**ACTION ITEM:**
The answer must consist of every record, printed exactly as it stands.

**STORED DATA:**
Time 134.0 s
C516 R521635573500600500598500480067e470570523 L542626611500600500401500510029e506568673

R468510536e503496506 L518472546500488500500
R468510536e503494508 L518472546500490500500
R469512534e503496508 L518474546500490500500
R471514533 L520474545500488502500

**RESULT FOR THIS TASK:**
Time 134.0 s
C516 R521635573500600500598500480067e470570523 L542626611500600500401500510029e506568673

R468510536e503496506 L518472546500488500500
R468510536e503494508 L518472546500490500500
R469512534e503496508 L518474546500490500500
R471514533 L520474545500488502500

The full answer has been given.